Amy shrunk closer to the wall, fearing to speak, for the voice was that of a young man, and a low laugh followed the words, as if the speaker found the situation amusing.
“Mortal, ghost or devil, I’ll find it,” exclaimed the voice, and stepping forward, a hand groped for and found her.
“Lottchen, is it thou? Little rogue, thou shalt pay dearly for leading me such a chase.”
As he spoke he drew the girl toward him, but with a faint cry, a vain effort to escape, Amy’s terror reached its climax, and spent with fatigue and excitement, she lost consciousness.
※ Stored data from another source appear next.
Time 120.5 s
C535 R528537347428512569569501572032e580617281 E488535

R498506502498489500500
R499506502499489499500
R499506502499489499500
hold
“Who the deuce is it, then? Lottchen never faints on a frolic. Some poor little girl lost in earnest. I must get her out of this gloomy place at once, and find her party afterward.”
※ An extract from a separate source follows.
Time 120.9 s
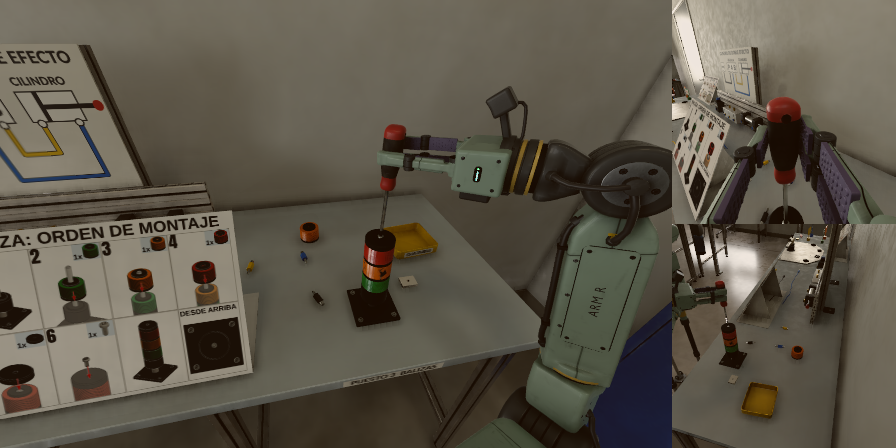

Lifting the slight figure in his arms, the young man hurried on, and soon came out through a shattered gateway into the shrubbery which surrounds the base of the castle.
Laying her on the grass, he gently chafed her hands, eying the pale, pretty face meantime with the utmost solicitude.
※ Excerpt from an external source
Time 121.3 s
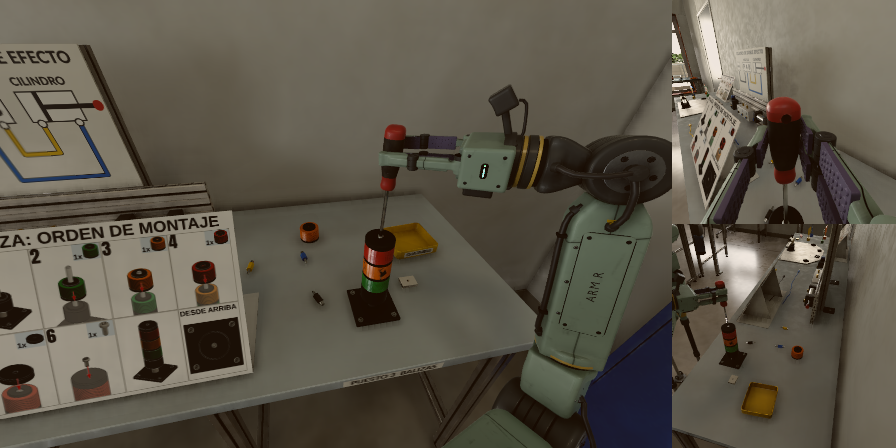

At his first glimpse of it he had started, smiled and made a gesture of pleasure and surprise, then gave himself entirely to the task of recovering the poor girl whom he had frightened out of her senses.
Very soon she looked up with dizzy eyes, and clasping her hands imploringly, cried, in English, like a bewildered child,—
“I am lost! Oh, take me to my uncle.”